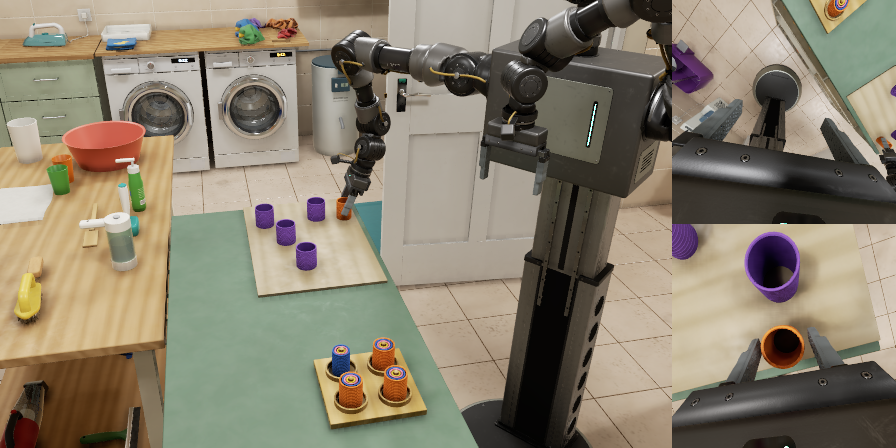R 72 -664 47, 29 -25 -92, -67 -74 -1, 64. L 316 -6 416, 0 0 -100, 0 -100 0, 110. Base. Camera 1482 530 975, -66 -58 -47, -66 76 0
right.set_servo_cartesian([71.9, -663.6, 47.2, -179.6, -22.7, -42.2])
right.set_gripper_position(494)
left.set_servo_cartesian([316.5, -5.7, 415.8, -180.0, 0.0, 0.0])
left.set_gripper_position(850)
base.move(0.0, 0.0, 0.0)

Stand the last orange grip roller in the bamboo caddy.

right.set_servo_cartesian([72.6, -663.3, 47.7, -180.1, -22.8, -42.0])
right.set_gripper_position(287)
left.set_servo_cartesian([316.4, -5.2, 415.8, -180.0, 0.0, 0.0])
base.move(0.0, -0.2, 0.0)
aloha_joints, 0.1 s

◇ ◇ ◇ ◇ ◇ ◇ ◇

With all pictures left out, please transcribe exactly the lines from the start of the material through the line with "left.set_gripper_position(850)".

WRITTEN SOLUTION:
R 72 -664 47, 29 -25 -92, -67 -74 -1, 64. L 316 -6 416, 0 0 -100, 0 -100 0, 110. Base. Camera 1482 530 975, -66 -58 -47, -66 76 0
right.set_servo_cartesian([71.9, -663.6, 47.2, -179.6, -22.7, -42.2])
right.set_gripper_position(494)
left.set_servo_cartesian([316.5, -5.7, 415.8, -180.0, 0.0, 0.0])
left.set_gripper_position(850)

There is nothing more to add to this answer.